By chance I met an old friend on the street when he happened to be thinking about ways in daily food in Europe, from which he had just returned, and at once he began to talk, not about my wretched looks, but about the exceedingly light breakfasts customary in all the great centres where he had been. They consisted only of a roll and a cup of coffee. I was impressed just enough not to forget the fact, but without there being a hint in it to set me to thinking.
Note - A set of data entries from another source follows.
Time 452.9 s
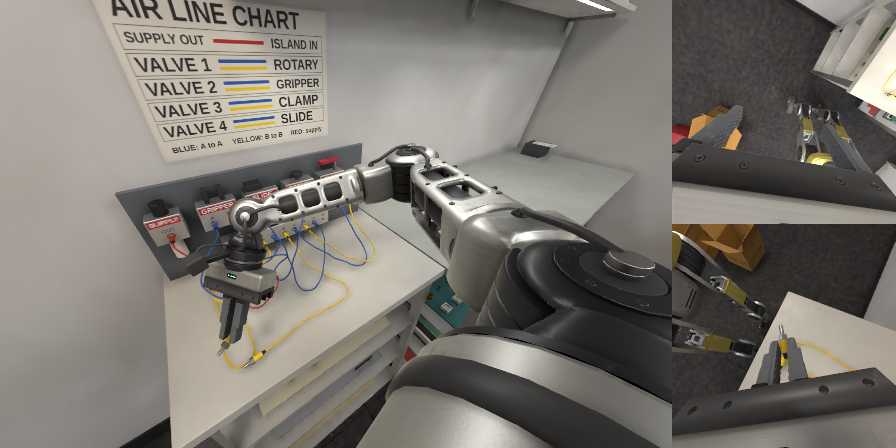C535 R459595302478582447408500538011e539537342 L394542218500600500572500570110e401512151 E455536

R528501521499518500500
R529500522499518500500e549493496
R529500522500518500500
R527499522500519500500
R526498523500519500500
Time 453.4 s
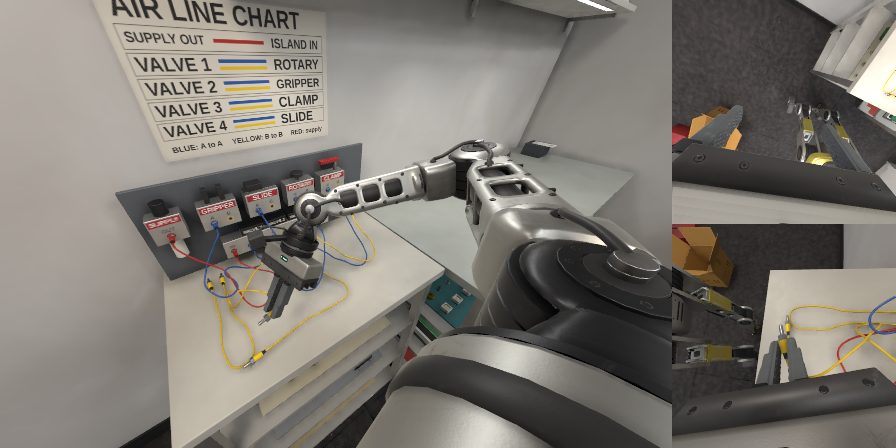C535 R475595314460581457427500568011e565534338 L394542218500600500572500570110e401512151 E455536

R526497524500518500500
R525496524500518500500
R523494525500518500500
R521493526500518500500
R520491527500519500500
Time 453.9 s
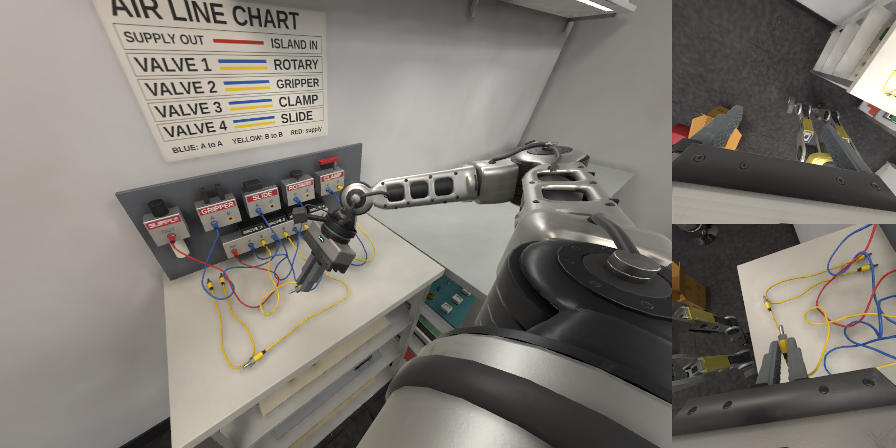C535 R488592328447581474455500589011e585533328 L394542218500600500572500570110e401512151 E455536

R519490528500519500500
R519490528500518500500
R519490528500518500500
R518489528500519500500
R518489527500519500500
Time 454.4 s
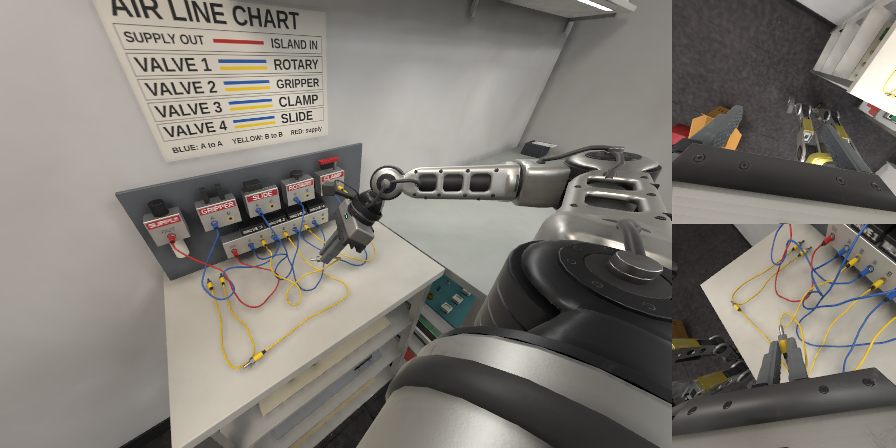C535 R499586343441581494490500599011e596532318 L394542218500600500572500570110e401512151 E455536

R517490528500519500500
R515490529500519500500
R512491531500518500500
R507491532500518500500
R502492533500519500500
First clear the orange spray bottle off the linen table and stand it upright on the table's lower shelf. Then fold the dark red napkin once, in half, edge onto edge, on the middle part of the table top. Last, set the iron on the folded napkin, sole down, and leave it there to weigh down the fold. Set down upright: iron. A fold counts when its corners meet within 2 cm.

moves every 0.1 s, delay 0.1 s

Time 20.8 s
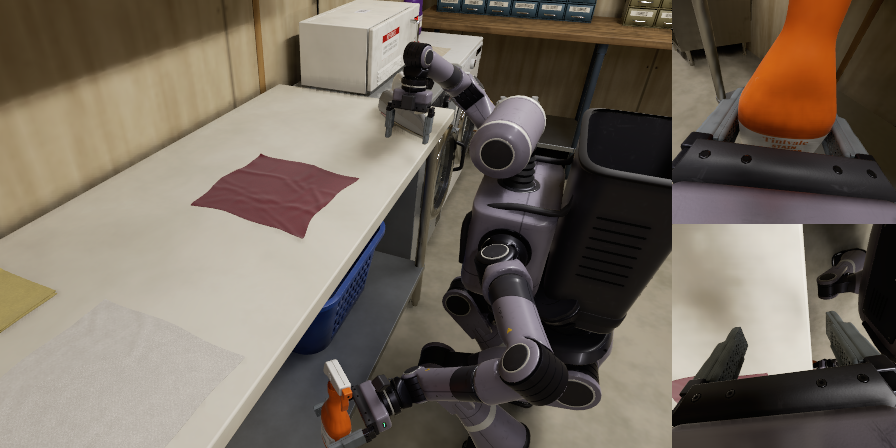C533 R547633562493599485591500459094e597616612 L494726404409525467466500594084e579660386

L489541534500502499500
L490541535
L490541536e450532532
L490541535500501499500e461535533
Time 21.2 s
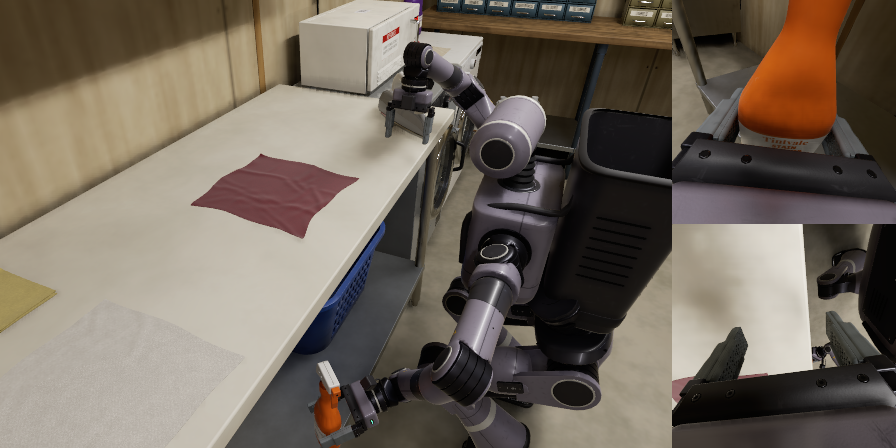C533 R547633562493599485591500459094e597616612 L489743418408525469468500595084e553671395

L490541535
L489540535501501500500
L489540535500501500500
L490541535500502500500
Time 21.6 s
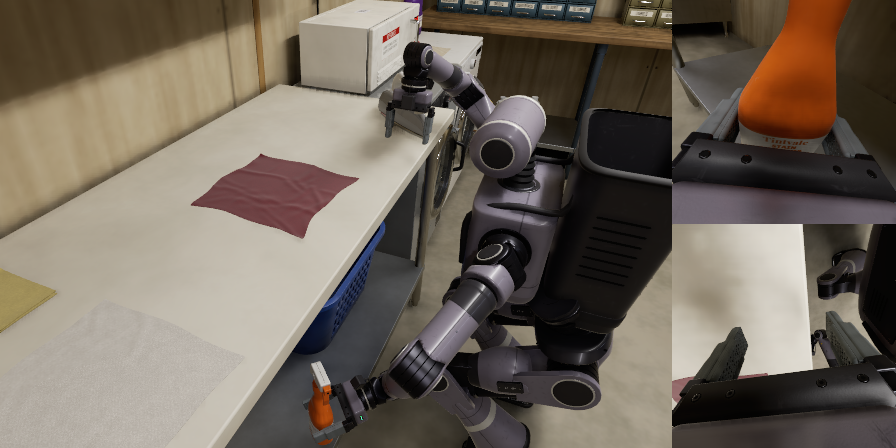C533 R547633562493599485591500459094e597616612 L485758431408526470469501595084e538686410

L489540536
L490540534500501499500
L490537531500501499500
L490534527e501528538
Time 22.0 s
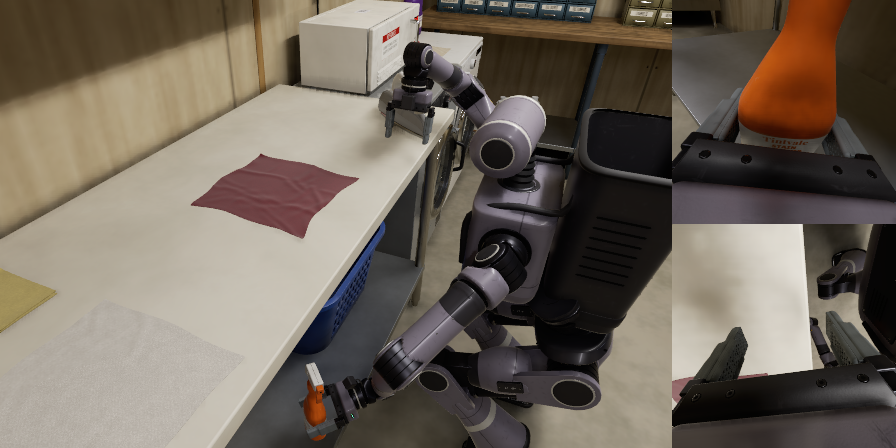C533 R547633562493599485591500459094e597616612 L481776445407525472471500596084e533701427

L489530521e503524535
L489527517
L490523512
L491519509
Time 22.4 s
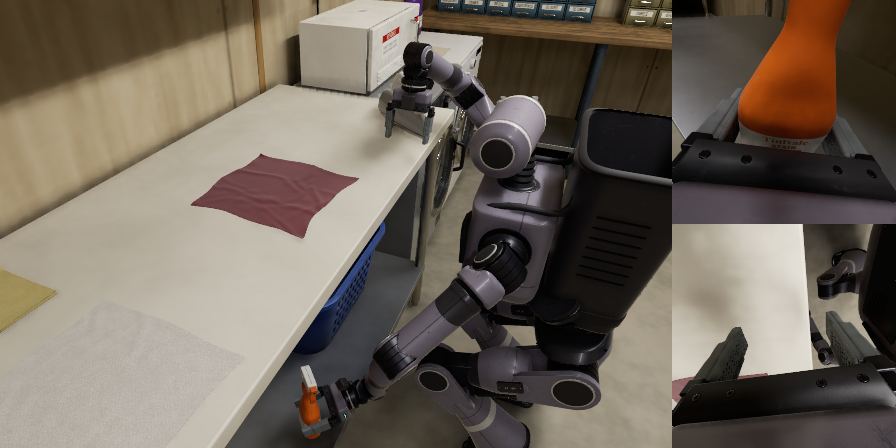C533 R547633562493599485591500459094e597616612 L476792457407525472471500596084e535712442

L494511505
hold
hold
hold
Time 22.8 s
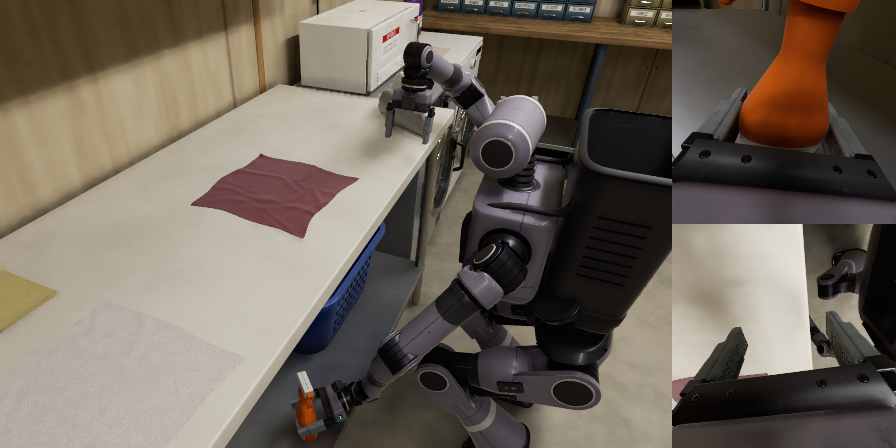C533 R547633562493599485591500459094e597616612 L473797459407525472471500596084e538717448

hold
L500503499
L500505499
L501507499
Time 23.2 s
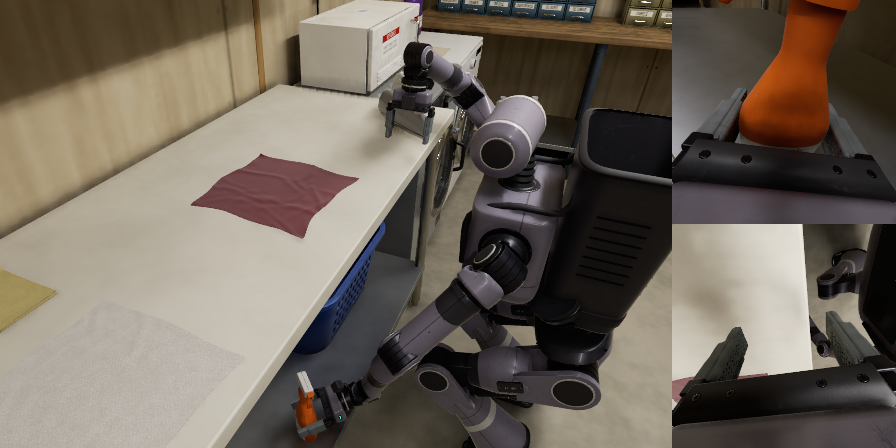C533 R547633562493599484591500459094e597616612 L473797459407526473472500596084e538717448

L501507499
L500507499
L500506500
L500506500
But the time came, "the fulness of time." There came a morning when for the first time I remembered that when in ordinary health I had no desire to breakfast; but there was a sense of such general exhaustion from power wasted over an unusual food mass not needed at the previous evening meal that my morning coffee was craved as the morning dram by the chronic toper. Only this, and a forenoon resulted of such comfort of body, such cheer, and such mental and physical energy as had never been realized since my young manhood was happy in the blessed unconsciousness of having a stomach that, no matter how large or how numerous the daily meals, never complained.

As for the dinner that followed, it was taken with an acuteness of relish and was handled with a power of digestion that were also a new, rich experience; but the afternoon fell far short of the forenoon. The experience was so remarkable that I at once gave up all eating in the morning, and with such reviving effects upon all my powers that the results began to be noticed by all friends.

So originated the no-breakfast plan. Up to this time I had never had a thought of advising anyone to do without food when desired; much less that any of the three daily meals should be given up. My war was against feeding when acute sickness had abolished all desire for food, and this I had been able to conduct many years without exciting suspicion of a general practice of homicide.